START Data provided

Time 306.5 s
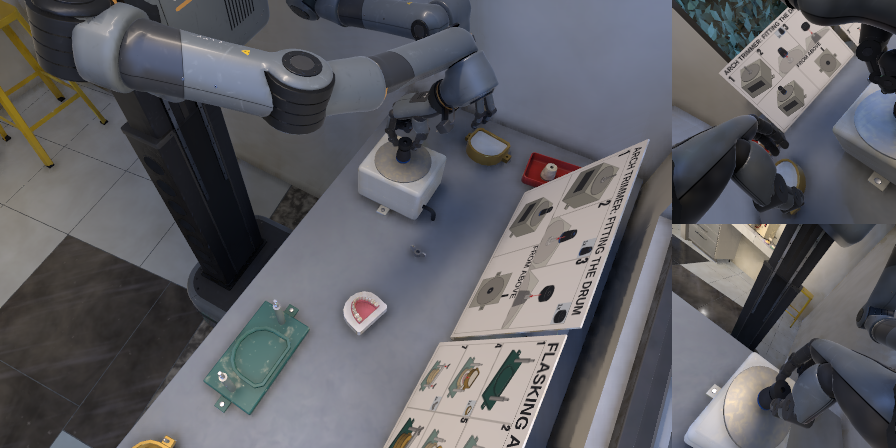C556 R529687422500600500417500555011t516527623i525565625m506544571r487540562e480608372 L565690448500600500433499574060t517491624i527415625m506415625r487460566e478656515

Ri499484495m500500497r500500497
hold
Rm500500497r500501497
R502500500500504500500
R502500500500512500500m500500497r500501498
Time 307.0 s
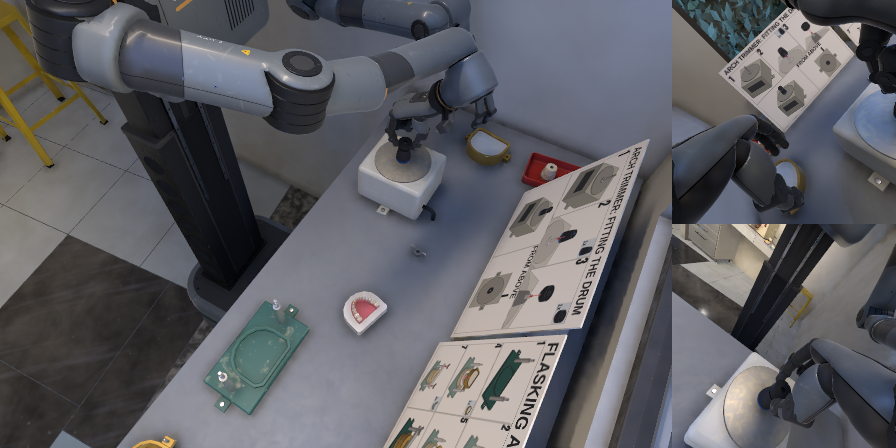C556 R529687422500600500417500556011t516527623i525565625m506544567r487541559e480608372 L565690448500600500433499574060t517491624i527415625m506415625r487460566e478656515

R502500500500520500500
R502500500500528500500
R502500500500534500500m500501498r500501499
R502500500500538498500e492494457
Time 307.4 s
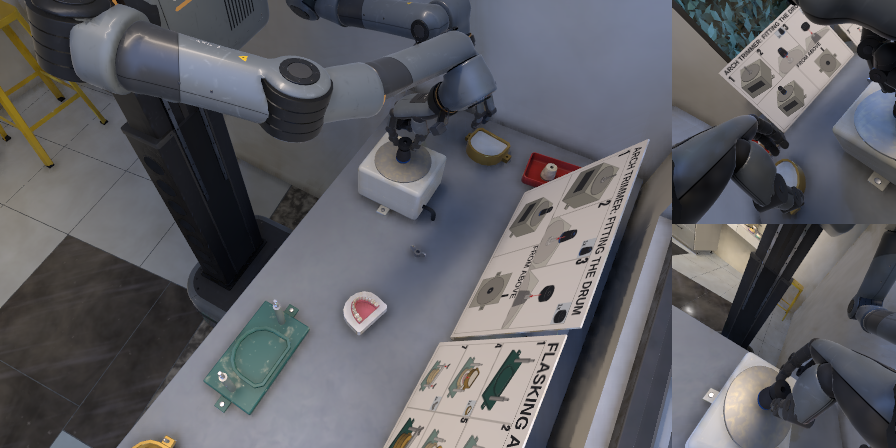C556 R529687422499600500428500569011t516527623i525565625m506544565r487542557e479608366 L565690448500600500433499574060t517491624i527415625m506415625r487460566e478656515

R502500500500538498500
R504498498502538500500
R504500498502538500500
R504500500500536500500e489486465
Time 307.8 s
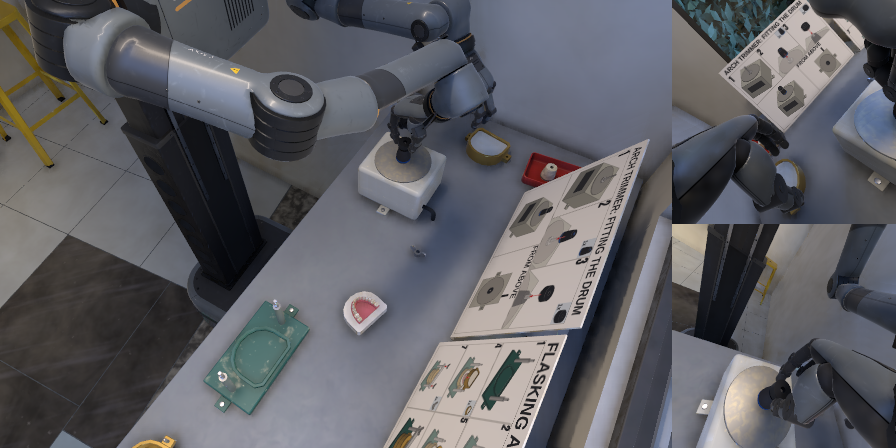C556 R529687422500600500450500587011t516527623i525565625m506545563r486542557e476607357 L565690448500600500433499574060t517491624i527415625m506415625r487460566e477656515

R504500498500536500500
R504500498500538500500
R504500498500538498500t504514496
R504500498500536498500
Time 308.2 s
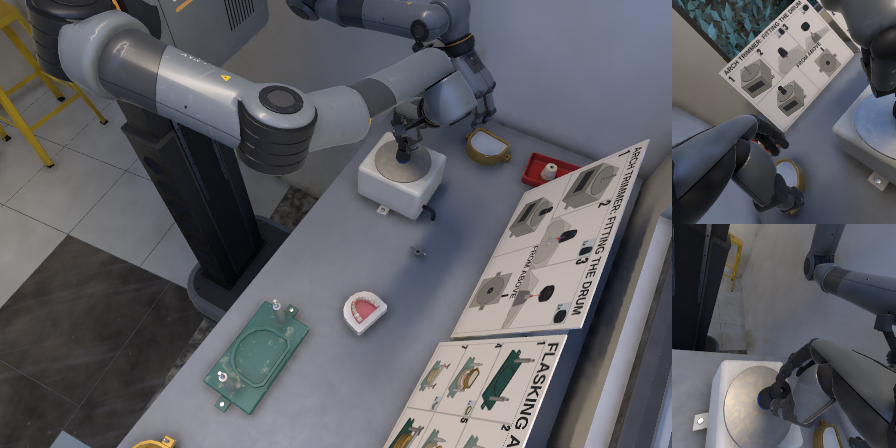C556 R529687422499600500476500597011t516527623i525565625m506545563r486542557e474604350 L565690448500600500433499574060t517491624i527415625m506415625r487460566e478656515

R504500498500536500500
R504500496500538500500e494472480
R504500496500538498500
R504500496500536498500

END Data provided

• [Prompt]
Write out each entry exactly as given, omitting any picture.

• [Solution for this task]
Time 306.5 s
C556 R529687422500600500417500555011t516527623i525565625m506544571r487540562e480608372 L565690448500600500433499574060t517491624i527415625m506415625r487460566e478656515

Ri499484495m500500497r500500497
hold
Rm500500497r500501497
R502500500500504500500
R502500500500512500500m500500497r500501498
Time 307.0 s
C556 R529687422500600500417500556011t516527623i525565625m506544567r487541559e480608372 L565690448500600500433499574060t517491624i527415625m506415625r487460566e478656515

R502500500500520500500
R502500500500528500500
R502500500500534500500m500501498r500501499
R502500500500538498500e492494457
Time 307.4 s
C556 R529687422499600500428500569011t516527623i525565625m506544565r487542557e479608366 L565690448500600500433499574060t517491624i527415625m506415625r487460566e478656515

R502500500500538498500
R504498498502538500500
R504500498502538500500
R504500500500536500500e489486465
Time 307.8 s
C556 R529687422500600500450500587011t516527623i525565625m506545563r486542557e476607357 L565690448500600500433499574060t517491624i527415625m506415625r487460566e477656515

R504500498500536500500
R504500498500538500500
R504500498500538498500t504514496
R504500498500536498500
Time 308.2 s
C556 R529687422499600500476500597011t516527623i525565625m506545563r486542557e474604350 L565690448500600500433499574060t517491624i527415625m506415625r487460566e478656515

R504500498500536500500
R504500496500538500500e494472480
R504500496500538498500
R504500496500536498500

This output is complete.